6 Garden Tools You NEED in Your Shed

Spring is coming. Is your shed ready? Here's the scoop on what you need to make Spring 2018 really bloom.

1. A Great Pair of Gloves

Okay, so they're not a tool...exactly. But you need them in your shed, and you'll want them on your hands. Cuts and scratches while clearing and digging are no fun, and you'll be more hesitant to really "get in there" if you know you're in for discomfort. So grab a great, thick pair of gloves - this is one piece in your garden arsenal you can't do without.

2. Shears That are Easy to Grip and Close


Here we're again going with comfort. Fledgling gardeners may give up before their garden truly gets off the ground if the tools slip, are hard to grip, and require superhuman effort to open and close. So look for an ergonomic, easy-grip, reliable pair of all-purpose shears. You'll use these all season long and then again for pre-winter pruning, so they're your perfect garden investment.

3. Supportive Knee Pads

If you do a lot of kneeling in your garden (and many of us do), get a superior pair of knee pads. These should not only resist water seepage but provide enough cushion to protect your knees, which can really take a beating over time if left unprotected. Neoprene and other waterproof, flexible, supportive materials will work best for this purpose.

4. A Quality Shovel

Shovels get dull over time. And some just don't start out all that easy to get into the ground, dull or not. Make sure you purchase a shovel that gets positive reviews for penetrating sandy or clay dirt easily and for enough capacity that you will be able to dig up/turn over your area, but not so large that it will be prohibitively heavy when lifted.
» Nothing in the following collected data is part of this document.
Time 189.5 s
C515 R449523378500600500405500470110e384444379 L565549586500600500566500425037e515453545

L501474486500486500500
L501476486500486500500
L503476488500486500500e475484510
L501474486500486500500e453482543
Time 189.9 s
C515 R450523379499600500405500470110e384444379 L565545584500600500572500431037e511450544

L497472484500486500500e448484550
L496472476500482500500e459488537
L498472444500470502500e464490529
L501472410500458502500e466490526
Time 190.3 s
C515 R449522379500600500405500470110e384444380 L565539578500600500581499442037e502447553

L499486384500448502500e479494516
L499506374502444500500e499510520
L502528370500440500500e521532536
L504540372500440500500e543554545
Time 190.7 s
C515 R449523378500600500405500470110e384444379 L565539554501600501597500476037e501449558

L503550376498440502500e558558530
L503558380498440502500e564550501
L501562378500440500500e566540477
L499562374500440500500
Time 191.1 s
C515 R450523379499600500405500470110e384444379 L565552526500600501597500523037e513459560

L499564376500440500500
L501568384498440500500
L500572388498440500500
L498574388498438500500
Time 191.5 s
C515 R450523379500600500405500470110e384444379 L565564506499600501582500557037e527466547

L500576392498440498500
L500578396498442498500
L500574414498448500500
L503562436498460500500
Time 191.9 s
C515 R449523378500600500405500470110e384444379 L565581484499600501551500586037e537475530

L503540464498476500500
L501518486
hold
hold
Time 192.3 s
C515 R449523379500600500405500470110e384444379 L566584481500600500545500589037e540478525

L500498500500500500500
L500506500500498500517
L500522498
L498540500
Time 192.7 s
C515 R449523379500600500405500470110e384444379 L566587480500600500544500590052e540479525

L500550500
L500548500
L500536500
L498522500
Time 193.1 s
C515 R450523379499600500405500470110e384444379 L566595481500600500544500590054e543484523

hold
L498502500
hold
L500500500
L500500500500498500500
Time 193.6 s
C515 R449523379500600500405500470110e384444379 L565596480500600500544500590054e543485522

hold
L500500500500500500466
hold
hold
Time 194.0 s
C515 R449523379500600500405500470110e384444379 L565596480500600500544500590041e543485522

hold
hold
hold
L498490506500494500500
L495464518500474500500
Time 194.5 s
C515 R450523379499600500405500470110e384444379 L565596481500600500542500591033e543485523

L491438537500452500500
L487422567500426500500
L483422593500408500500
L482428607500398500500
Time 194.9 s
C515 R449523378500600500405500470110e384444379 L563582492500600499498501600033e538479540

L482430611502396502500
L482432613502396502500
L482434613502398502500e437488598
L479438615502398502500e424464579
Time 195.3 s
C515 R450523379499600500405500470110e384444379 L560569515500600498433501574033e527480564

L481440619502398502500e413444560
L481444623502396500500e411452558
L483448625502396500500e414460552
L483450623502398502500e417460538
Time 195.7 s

5. At Least One Compact Garden Hose

If you don't have a sprinkler or underground watering system, invest in a quality retractable or compact garden hose. The steps you'll save in wrapping up a difficult hose that's prone to kinking will really add up over time. We recommend this to any garden grower and any size garden; you never know when a particular crop, group or even individual flower/bush/veggie planting will need a bit more moisture.

6. A Lightweight Trimmer

Try cordless if you'll be trimming only for short periods. Big, unwieldy trimmers can make your gardening more chore than pleasure. Go for a lightweight trimmer and try rechargable if you don't like cords (many of us don't).

Garden Tool Tips

  • Take stock of your garden tool situation NOW (yes, mid-winter) even if you don't plan on actively gardening until spring has fully sprung. You don't want to feel pushed into making a quick purchase. Give yourself this time to check out your options and reviews on products, then having them shipped to you (or picking them up in-store).
  • Clean and oil tools that have been sitting in your shed over the winter. They've probably been exposed to moisture, and critter "visitors" may have left unwanted gifts in the vicinity. 
  • Think about the tools you wished you had last season - or consider what was comfortable, what wasn't, and how you'd like gardening to be easier or more productive. Then gear this year's tool purchases (or givaways to friends) accordingly.
  • Make sure any garden tools you purchase come with a guarantee or warranty. Reading reviews will be helpful in this regard, too. Are other customers satisfied? Ask questions and make sure you're making the perfect for you, your needs, and your garden plans.